I'm guessing both "packages" of leislation get stalled in committee and lapse with the end of session...probably won't be reintroduced until close to election time next year by the state Dems. to use against "big business" GOP'ers during the election.
Im sorry but I completely disagree with the majority of what you (Jack White) have said. Maybe it's because I've been brought up as a 100% republican or maybe it's because I've been brought up in the world of business ownership. Keep in mind before reading this that this is not an attack on your views but rather an expression of mine through the arguments you presented.
Okay, Jason, with the same respect for individual beliefs you extended to me ...
It's no surprise you're a 100% Republican, because you give preference to the rights of business owners to the detriment of the working man. And you're obviously uncomfortable with the precepts of Mill's On Liberty, which I quoted above.

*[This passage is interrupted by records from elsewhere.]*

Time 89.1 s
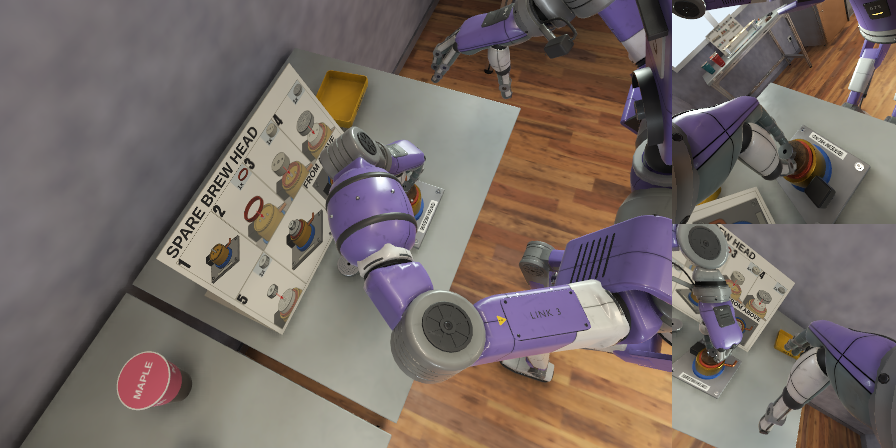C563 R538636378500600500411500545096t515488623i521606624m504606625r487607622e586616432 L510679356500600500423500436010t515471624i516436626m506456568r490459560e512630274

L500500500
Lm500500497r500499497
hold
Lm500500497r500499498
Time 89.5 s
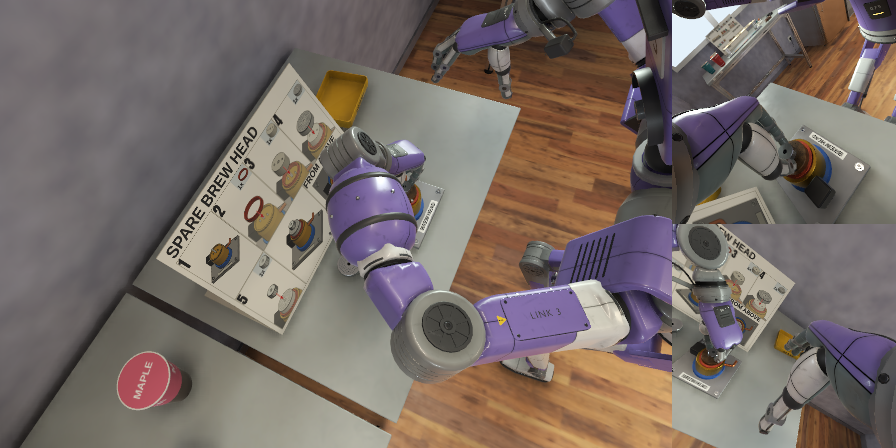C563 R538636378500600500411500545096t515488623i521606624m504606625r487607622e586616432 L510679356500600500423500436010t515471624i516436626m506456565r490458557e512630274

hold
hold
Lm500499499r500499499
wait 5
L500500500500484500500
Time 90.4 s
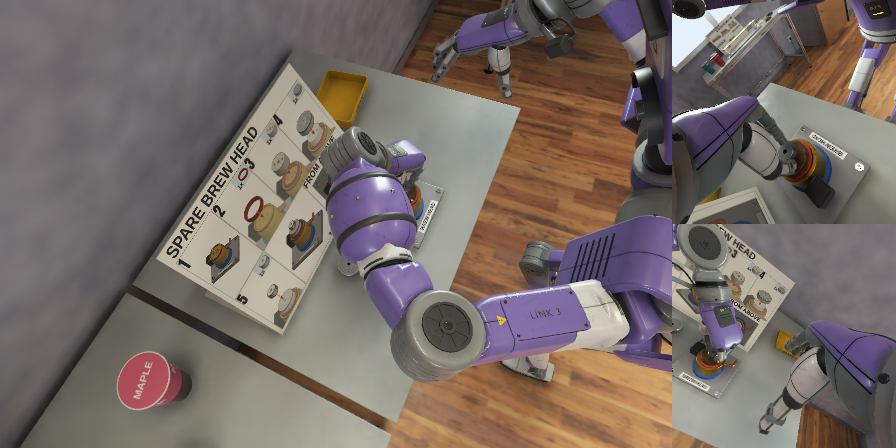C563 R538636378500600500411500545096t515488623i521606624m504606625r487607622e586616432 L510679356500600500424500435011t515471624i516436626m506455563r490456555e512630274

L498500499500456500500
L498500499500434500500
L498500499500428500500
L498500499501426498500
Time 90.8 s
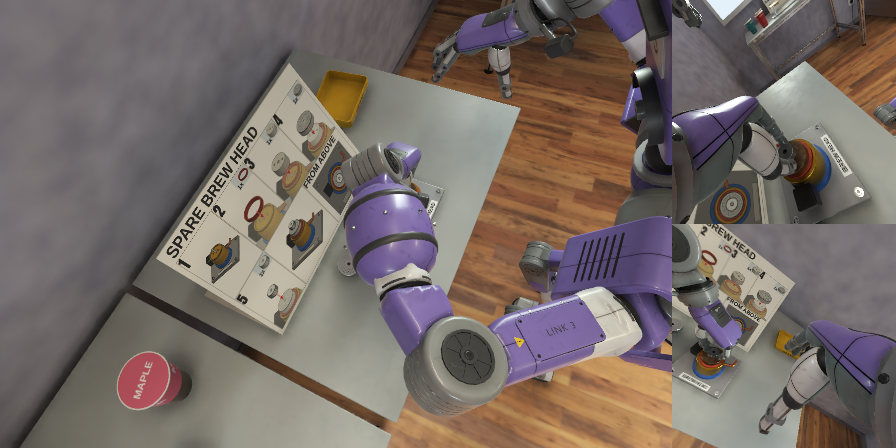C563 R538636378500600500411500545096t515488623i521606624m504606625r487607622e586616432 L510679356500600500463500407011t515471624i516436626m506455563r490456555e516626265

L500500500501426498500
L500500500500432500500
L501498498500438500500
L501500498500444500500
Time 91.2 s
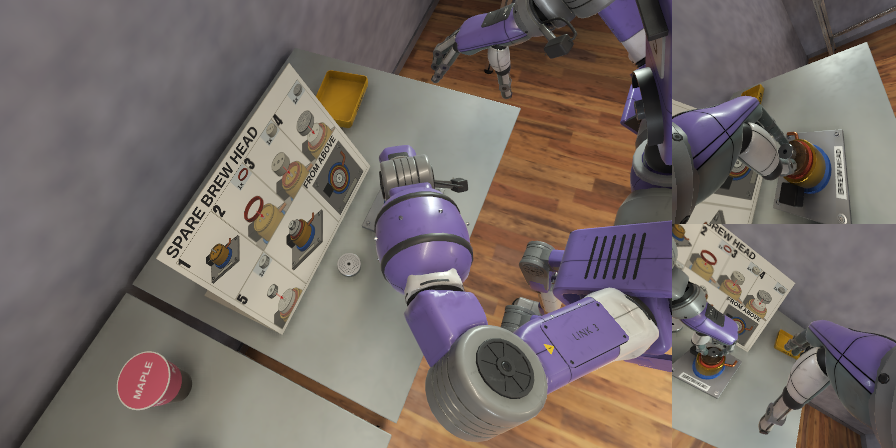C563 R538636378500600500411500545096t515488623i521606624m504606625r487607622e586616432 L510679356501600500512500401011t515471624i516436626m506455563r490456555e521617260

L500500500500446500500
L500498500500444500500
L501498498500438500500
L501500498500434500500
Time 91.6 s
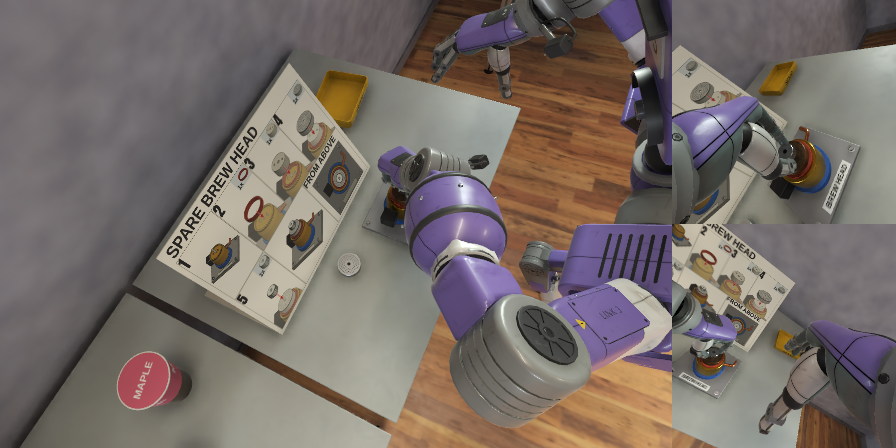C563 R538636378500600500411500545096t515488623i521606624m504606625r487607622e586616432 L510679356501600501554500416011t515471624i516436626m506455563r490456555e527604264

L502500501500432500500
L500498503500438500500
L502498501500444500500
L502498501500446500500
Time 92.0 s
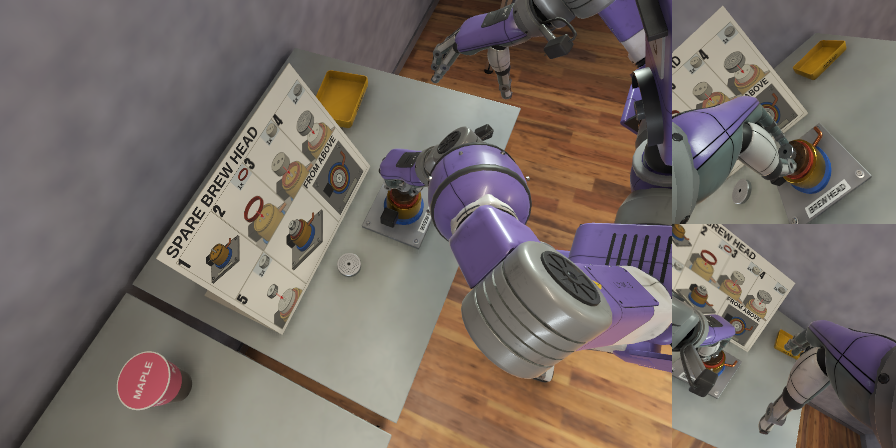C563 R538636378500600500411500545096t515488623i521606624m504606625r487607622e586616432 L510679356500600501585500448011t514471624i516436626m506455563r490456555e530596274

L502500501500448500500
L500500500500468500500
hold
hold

Though privately owned, a bar or any place of public accomodation cannot willfully present physical or health hazards to those who patronize it. A tavern owner cannot operate without regard to the public welfare on the pretext that 'I'm paying for this place, I can operate it any way I want'. The over-arching precept is to cause no harm, and honestly, I'm having trouble understanding why anyone would debate that, even 100% Republicans. If you have a problem with the necessity to operate within those boundaries, you just need to find another business to invest in.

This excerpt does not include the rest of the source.